The chemistry of polyfluorinated azides

In 2017, we reported a breakthrough in azide chemistry. CF3N3 and longer carbon chain analogues were prepared from silanes or other carbanion precursors, which opened a door to study properties and reactivity of these compounds. They are no longer regarded as chemical curiosities. Furthermore, they were shown to be stable and not explosive (Angewandte Chemie International Edition  56: 346, 2017). Subsequently, other fluorinated azides such as HCF2N3 (European Journal of Organic Chemistry 5087, 2018), BrCF2N3, BrCF2CF2N3 (Journal of Organic Chemistry  85: 11482, 2020), RCF2CF2N3 (Organic and Biomolecular Chemistry  15: 4962, 2017) and FCH2N3 (Organic Chemistry Frontiers  7: 10, 2020) were prepared. They readily underwent copper(I)-catalyzed azide-alkyne cycyloadditions (CuAAC) and enamine-mediated azide-ketone cycloadditions (ChemistrySelect  3: 7045, 208) to form novel N-perfluoroalkyl triazoles. Preparation and reactivity of fluorinated azides was recently reviewed (Chemistry – A European Journal 773, 2020).
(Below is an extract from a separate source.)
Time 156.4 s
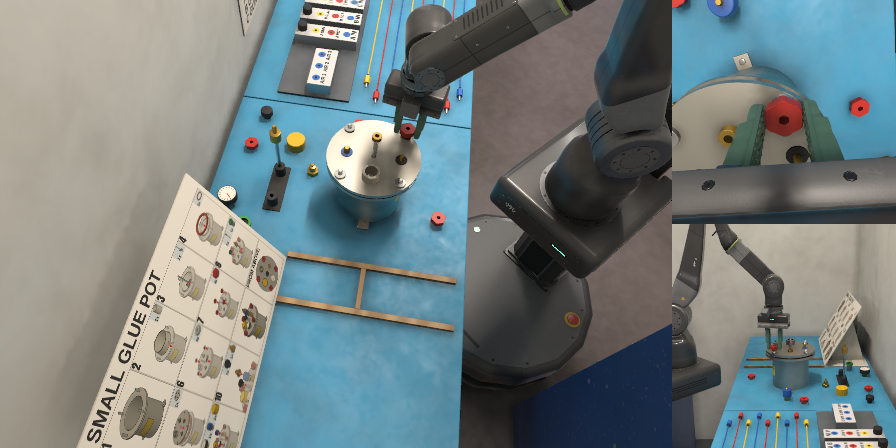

In the presence of superacids, azidotrifluoromethane protonates on nitrogen one to trifluoromethylamino diazonium cations (CF3NHN2)+ (Angewandte Chemie International Eddition  59: 12520, 2020) (collaboration with University of Southern California).

Heating N-(per)fluoroalkyl triazoles in the presence of rhodium catalyst allows to enter rhodium carbene chemistry for the synthesis of novel N-(per)fluoroalkyl pyrroles, imidazoles, azepines, oxazoles, thiazoles and other heterocycles (Chemical Communications  54: 3258, 2018, Journal of Organic Chemistry  83: 15195, 2018, Organic Chemistry Frontiers  6: 3776, 2019).
A new reactive mode was discovered in N-(per)fluoroalkyl triazoles. In the presence of superacids, such as triflic acid or fluorosulfonic acid, the triazoles ring open and vinyl triflates enamides are formed via a vinyl cation (Chemistry – A European Journal  25: 7640, 2019).